Rund 250.000 Euro kostet solch ein Spezialfahrzeug, noch einmal 20.000 bis 30.000 Euro verschlingt die Wartung im Jahr. Alles in Diensten reibungsloser Landemanöver, denn im Nassen kann jene Aufsetz-Zone, in der einige hundert Tonnen Passagier-Flugzeug bei der Landung mit rund 200 km/h Bodenkontakt herstellen, durch Gummiabrieb und Feuchtigkeit glatt wie Eis sein. Wie glatt, das messen empfindliche Sensoren an jenem kleinen Rad im Kofferraum, dessen Gummiprofil exakt jenem von Flugzeugreifen entspricht.

20 Messfahrten pro Rad

Nach 20 Messfahrten muss das Rad gewechselt werden Foto: Saab

«Für die Messfahrten ist eine Geschwindigkeit von 96 km/h optimal», weiß Schön. «Unsere Skala reicht von 99 bis 0. Die Null bedeutet, dass überhaupt kein Grip vorhanden ist, 99 meint sehr gute Bedingungen. Die Ergebnis geben wir dann direkt an den Piloten weiter, damit der sich auf die Bodenbeschaffenheit einstellen kann.» Die Griffigkeitswerte legt jedoch nicht der Flughafenbetreiber fest, sondern die International Civil Aviation Organisation (ICAO).

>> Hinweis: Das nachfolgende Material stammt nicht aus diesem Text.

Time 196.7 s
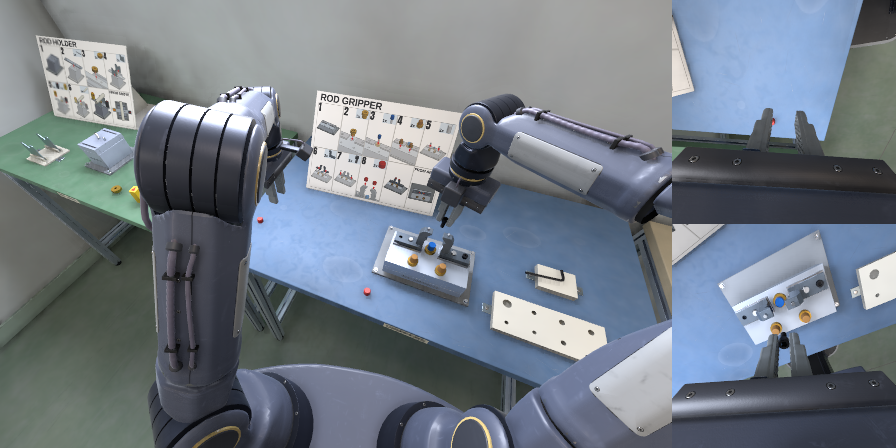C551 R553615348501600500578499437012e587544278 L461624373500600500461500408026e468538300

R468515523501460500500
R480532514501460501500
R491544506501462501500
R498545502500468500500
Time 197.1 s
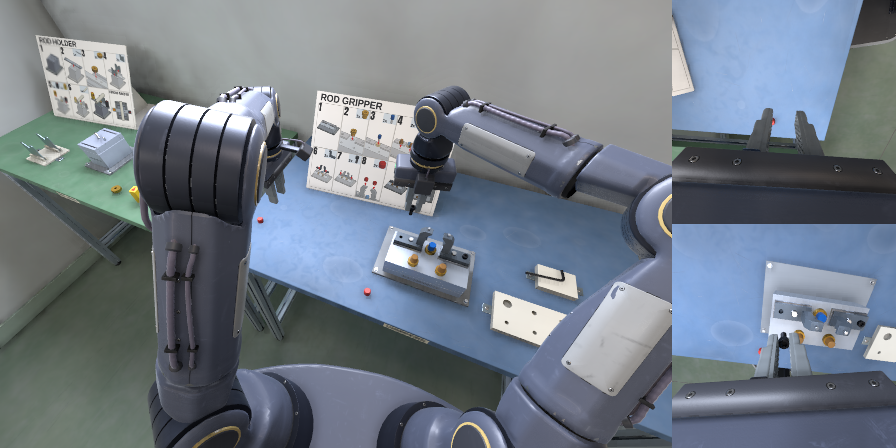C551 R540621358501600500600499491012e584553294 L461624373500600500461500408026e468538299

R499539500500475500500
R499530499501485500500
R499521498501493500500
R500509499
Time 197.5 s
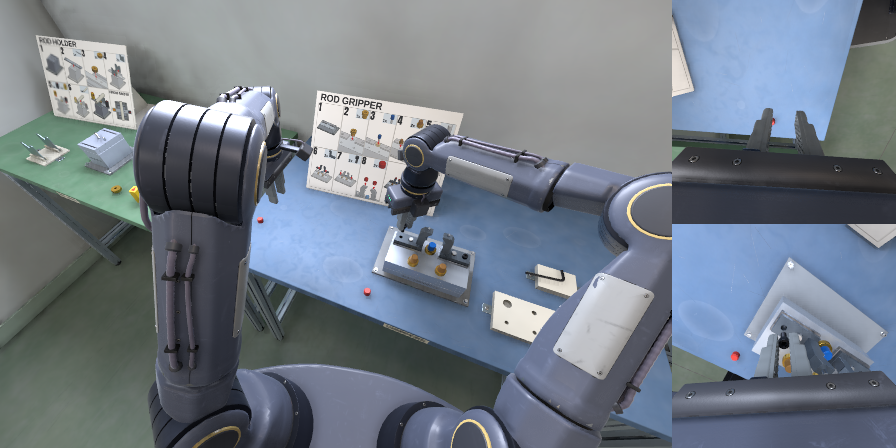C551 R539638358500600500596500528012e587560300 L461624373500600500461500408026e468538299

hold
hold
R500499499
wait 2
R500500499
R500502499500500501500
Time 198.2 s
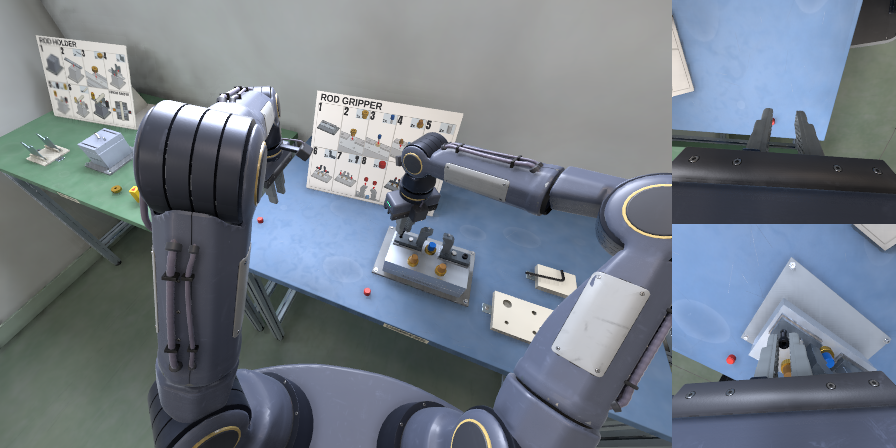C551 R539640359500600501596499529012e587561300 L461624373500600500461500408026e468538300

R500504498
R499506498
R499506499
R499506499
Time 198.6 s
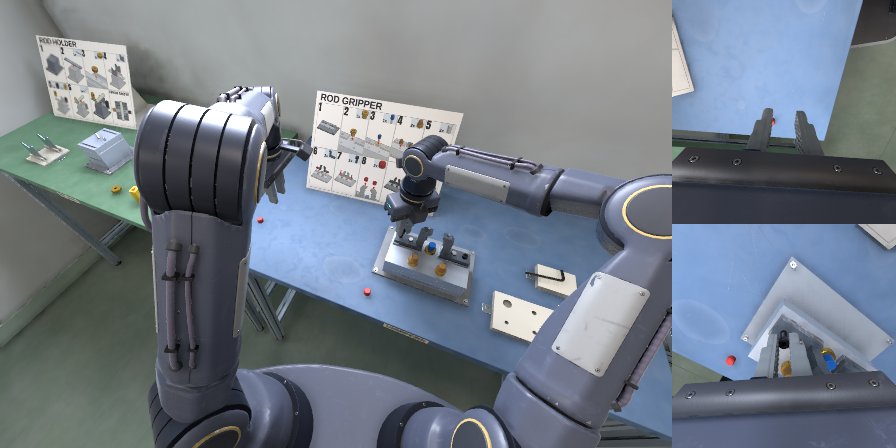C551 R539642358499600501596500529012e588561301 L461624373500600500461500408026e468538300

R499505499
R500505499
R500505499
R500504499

Sechs bis sieben Messungen können pro Stunde absolviert werden. Natürlich gibt es auch fest installierte Messstationen, doch lieber gehen die Kollegen der Vorfeldkontrolle einmal mehr raus, auch wenn’s teuer wird. Nach spätestens 20 Reibungs-Fahrten ist das Messrad am Ende und muss gewechselt werden, ein Ersatzpneu ist immer an Bord.

Auswertung vor Start

Und wenn es einmal nicht regnet, dann führt Andreas Schön zu Simulations-Zwecken 300 Liter Wasser auf der Rücksitzbank mit sich. Ein glucksendes und bei jeder Kurve und jedem sanften Bremsmanöver rauschendes Meer in einem Tank, der einen millimeterdünnen Wasserfilm vor das Rad auf den Boden legt und dem Rad den Regen vorgaukelt. 300 Liter reichen, um eine Landebahn abzufahren, dann geht es zurück zum Tanken.

Alles was hinten unter der Wartungsklappe im Kofferraum passiert, wenn sich der Führungsarm mit dem auf 40 bis 45 bar aufgepumpten «Aero»-Messrad nach unten senkt und Daten gesammelt werden, endet vorne im Cockpit. Dort spuckt ein Drucker, scheinbar einer Supermarktkasse der 70er Jahre entnommen, ein Band aus Papier mit allen Ergebnissen aus. Erst dann wird gelandet - denn der Saab hat Vorfahrt.